「呀…」阳具肉冠冲破关口带来了一阵刺痛,藤井胜雄却未有怜香惜肉之心,在这遍久未经开发的隧道中无情地进行开垦。随着秘穴带来的慾炎快感,美子绕在藤井宏背后的手指就肉紧的在藤井的宽背上留下十道血痕,阴道中亦作出了相应的反应,紧密的把藤井宏的阴茎吸啜起来。
背上的辛痛,美子狂态所引的视觉刺,体内淫药的再度并发,藤井宏再次的进入了极淫状态,软倦在洞中已久的肉蛇再次吐出舌焰,复苏的肉棒把湿濡的阴道塞得胀大。

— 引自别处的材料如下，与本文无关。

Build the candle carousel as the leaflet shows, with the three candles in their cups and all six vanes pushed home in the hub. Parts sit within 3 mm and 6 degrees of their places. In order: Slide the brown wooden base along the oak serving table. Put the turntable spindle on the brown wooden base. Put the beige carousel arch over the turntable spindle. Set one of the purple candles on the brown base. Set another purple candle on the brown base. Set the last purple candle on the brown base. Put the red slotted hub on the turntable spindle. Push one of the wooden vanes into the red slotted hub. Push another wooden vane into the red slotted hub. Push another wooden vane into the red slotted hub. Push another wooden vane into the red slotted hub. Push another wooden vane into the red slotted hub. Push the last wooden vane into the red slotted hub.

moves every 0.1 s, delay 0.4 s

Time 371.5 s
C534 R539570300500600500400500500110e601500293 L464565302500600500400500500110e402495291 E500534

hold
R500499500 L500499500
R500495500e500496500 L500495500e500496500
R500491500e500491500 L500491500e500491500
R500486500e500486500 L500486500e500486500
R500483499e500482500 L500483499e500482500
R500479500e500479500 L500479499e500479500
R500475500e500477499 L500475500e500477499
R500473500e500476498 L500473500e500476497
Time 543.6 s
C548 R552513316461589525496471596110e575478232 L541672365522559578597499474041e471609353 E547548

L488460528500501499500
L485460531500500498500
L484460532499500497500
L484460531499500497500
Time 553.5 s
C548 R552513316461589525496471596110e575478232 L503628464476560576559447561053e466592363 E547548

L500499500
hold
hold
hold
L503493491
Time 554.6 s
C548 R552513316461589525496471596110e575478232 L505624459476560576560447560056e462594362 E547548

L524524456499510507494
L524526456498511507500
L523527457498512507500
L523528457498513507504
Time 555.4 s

在藤井宏眼中又一次发出了野兽的凶光,「兄,可以了,一起来吧。」
「好得很…」藤井胜雄夹杂着兽般咆哮回答。
美子的美妙肉体现正如夹在两只性饥兽中的猎物,任由宰割。「呀这是甚么感觉呀…」随着藤井兄弟在前后两穴不停的乱插下,神经已进入虚无境地,身体五感已不能辨别此刻感受,一具慾情木偶就这样在淫火中燃烧着。
在远处偷窥的泽口满则疲倦地背靠在松树下喘着气:「嗄…嗄真要命,不过你们藤井家的日子无多了,就衬这最后机会尽情亨乐吧。」在其身旁地上满是泄出的精液。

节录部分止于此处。